В течение 1922 года фабрики и заводы перешли в основном на сдельную оплату труда, что дало возможность значительно поднять заработок квалифицированных рабочих. Это способствовало росту производительности труда.
В то же время система хозрасчета привела к тому, что излишний балласт рабочей силы уменьшал заработную плату квалифицированных работников и административного аппарата. Предприятия стали избавляться от ненужных работников. Началась массовая безработица, которая усугублялась резким сокращением числа совработников (госслужащих), демобилизацией значительной части Красной Армии, ликвидацией революционных трудовых армий[284], которые к тому времени не могли прокормить даже себя, а также большим наплывом сельского населения в города.

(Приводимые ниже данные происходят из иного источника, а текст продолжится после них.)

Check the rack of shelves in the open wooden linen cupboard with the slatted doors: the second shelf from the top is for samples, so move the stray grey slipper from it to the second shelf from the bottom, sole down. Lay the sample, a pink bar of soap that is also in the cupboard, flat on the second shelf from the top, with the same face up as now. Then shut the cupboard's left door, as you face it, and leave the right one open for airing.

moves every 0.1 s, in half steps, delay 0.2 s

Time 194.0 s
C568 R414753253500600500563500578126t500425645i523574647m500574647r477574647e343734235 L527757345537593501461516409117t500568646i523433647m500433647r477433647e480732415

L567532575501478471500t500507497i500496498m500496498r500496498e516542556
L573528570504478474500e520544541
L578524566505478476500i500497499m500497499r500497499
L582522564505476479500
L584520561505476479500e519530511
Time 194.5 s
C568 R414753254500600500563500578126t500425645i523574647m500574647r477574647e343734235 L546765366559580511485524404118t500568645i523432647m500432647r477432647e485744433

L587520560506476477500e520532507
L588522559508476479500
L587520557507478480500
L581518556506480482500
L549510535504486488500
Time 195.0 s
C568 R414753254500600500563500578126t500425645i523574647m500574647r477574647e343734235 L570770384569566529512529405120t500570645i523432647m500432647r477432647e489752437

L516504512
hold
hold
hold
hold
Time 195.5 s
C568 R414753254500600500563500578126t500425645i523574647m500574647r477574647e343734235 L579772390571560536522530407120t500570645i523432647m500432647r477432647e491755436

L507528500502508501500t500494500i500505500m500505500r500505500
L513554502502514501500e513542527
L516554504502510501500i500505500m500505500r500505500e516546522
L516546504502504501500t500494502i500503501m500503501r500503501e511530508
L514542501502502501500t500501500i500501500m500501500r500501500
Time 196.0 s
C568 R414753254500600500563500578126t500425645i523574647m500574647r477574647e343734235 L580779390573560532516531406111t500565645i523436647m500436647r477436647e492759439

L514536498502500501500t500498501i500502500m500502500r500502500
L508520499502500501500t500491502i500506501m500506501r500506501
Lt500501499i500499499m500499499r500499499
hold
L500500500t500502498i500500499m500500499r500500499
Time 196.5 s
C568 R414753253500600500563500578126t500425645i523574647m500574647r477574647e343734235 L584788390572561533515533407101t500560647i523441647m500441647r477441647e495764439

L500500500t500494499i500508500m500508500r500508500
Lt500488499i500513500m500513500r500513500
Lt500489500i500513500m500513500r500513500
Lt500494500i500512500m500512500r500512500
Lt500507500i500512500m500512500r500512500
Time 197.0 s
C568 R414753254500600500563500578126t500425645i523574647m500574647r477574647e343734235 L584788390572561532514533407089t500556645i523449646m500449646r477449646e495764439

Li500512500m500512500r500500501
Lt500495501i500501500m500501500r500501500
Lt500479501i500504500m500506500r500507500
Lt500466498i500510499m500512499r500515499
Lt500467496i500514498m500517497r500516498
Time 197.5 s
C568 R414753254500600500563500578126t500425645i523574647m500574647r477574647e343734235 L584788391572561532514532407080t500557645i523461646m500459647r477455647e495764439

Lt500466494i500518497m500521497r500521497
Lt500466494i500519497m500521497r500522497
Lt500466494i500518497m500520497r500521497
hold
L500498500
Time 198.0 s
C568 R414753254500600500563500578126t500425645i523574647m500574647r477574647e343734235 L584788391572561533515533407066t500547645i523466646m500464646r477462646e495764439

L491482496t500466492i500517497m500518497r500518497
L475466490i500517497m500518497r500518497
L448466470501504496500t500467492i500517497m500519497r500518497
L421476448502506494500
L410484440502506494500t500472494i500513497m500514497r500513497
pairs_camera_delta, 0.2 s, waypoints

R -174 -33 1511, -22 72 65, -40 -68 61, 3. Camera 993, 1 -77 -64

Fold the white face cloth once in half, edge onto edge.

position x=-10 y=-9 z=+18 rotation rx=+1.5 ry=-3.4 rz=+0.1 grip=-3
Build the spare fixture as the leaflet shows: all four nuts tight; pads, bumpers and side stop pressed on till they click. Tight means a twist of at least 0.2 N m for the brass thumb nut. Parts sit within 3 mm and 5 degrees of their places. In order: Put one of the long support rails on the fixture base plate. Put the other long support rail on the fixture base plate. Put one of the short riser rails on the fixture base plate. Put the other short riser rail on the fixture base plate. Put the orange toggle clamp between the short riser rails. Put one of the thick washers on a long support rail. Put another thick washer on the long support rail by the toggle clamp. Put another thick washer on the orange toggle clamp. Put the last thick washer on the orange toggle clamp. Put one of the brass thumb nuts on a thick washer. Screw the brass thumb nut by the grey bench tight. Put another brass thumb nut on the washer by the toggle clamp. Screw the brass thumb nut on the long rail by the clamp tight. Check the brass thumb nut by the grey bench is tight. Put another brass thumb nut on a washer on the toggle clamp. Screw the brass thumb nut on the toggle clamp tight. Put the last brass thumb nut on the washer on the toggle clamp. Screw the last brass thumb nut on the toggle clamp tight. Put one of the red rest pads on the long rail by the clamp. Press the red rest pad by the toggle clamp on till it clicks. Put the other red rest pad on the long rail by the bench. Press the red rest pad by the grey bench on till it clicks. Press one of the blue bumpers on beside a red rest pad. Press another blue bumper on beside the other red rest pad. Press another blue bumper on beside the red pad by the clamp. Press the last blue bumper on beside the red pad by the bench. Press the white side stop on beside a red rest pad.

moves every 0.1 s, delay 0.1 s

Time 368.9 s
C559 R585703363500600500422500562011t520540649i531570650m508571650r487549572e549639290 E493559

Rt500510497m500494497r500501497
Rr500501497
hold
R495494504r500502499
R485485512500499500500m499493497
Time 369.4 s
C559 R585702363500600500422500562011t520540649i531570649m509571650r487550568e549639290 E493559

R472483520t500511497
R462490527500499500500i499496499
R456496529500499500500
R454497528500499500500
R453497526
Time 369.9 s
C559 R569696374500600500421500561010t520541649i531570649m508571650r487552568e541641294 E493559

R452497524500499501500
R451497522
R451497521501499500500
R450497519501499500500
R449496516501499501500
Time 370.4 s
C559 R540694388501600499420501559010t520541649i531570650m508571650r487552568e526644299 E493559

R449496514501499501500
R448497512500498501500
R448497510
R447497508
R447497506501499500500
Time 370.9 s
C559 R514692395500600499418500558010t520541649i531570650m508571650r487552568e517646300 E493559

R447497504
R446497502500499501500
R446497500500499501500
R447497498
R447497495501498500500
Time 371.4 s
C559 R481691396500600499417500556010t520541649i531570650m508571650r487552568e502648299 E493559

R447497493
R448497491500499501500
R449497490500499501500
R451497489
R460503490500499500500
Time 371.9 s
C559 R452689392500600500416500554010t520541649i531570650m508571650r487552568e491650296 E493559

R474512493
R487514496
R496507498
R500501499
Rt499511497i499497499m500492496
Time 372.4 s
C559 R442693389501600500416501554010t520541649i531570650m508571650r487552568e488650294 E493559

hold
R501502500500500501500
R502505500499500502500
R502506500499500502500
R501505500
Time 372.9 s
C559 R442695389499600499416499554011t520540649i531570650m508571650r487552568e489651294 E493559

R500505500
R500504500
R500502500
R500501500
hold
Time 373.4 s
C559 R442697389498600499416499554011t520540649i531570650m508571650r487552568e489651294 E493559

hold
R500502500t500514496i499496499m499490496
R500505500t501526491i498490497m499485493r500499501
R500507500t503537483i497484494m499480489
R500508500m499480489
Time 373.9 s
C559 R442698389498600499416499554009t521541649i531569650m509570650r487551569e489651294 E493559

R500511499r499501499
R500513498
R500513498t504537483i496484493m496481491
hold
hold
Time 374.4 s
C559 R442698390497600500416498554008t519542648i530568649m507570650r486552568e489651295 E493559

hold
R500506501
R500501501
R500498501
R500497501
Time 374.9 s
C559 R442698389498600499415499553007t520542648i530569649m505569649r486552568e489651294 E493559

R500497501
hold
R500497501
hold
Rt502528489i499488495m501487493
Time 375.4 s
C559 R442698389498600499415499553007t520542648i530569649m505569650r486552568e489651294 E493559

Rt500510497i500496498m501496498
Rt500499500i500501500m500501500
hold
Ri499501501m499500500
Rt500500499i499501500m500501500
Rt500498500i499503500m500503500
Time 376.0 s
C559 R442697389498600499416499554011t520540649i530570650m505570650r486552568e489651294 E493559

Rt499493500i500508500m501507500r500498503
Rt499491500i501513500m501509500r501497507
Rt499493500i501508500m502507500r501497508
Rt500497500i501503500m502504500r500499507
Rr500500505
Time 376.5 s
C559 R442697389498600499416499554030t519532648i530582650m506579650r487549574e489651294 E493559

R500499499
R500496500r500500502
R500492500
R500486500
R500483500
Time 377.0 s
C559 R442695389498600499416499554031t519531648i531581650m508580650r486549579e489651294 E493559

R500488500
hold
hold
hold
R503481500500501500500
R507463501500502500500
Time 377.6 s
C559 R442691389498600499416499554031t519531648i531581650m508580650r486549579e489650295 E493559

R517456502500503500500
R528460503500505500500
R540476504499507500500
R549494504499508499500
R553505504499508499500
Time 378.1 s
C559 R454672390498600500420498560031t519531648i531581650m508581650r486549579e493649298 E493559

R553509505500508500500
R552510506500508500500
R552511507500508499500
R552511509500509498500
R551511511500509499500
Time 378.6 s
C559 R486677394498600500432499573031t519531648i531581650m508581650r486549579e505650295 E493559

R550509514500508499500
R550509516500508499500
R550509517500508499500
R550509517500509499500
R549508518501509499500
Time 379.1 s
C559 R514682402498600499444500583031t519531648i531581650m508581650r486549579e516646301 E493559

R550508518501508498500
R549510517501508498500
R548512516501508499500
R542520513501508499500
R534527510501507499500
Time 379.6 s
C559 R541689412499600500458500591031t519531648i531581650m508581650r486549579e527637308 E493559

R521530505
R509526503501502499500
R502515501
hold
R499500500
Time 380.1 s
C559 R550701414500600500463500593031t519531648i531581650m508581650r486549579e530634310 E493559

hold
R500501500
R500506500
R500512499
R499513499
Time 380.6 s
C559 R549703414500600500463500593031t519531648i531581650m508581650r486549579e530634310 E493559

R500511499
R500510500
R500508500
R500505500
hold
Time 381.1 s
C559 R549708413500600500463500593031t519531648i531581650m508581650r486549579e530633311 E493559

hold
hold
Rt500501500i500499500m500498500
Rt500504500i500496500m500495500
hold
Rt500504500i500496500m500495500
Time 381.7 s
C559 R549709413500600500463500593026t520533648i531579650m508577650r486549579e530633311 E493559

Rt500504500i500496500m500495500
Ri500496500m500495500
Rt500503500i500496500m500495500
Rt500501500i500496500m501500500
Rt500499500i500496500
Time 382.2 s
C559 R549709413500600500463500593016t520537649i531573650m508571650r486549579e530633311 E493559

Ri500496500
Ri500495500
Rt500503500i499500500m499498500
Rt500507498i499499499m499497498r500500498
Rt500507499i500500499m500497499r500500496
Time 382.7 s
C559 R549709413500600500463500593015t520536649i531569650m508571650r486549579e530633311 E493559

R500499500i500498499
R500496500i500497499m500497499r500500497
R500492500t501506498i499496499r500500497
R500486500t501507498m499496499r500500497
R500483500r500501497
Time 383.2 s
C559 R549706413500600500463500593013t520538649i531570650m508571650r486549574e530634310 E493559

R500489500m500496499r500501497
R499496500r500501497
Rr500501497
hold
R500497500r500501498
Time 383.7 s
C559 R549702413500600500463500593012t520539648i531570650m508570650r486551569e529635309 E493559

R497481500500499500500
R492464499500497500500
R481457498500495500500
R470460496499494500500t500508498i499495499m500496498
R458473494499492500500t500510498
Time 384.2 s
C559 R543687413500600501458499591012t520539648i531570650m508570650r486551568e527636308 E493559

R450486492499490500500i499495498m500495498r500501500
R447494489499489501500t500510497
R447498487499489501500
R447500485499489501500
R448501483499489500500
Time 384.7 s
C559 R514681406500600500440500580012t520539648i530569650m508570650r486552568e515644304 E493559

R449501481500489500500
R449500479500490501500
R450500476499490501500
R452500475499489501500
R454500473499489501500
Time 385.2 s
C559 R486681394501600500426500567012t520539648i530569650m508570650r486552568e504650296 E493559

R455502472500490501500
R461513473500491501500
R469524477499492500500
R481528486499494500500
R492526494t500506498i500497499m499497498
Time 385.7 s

Безработица стала постоянным фактом советской действительности. Официальное число безработных в 1929 году приближалось к отметке 2 млн человек.
Постановлением Совета труда и обороны РСФСР от 13 июля 1923 года «Основные положения о работе бирж труда и мероприятиях по улучшению их постановки»[285] были восстановлены биржи труда, ликвидированные в 1919 году. В их функции входили регистрация безработных, содействие в трудоустройстве, оказание им материальной помощи. Биржи труда управлялись специальными комитетами, куда входили представители местного отдела труда, СНХ, земельного отдела и профсоюзов[286]. Понятно, что такое количество надзирающих и контролирующих органов не могло не привести к протекционизму и коррупции в работе этих, казалось бы, рыночных структур. Нередко представители этих самых комитетов требовали устроить на работу своих протеже. Руководители предприятий не хотели перечить «вышестоящим инстанциям» и безропотно принимали на работу не пойми кого.
Отметим, что не все участники Гражданской войны смогли примириться с новой действительностью. По стране прокатилась эпидемия самоубийств старых большевиков. «Коммунист, прошедший войны и революции, бесстрашно строчивший из пулемета, не мог понять новой советской действительности с буржуазией, ресторанами и танцами. Но и изменить ее он тоже не мог – борьба закончилась, стрелять в буржуев никто не приказывал. Оставалось стрелять в себя, как генералу, проигравшему сражение, потерявшему армию и бессильному что-либо изменить»[287].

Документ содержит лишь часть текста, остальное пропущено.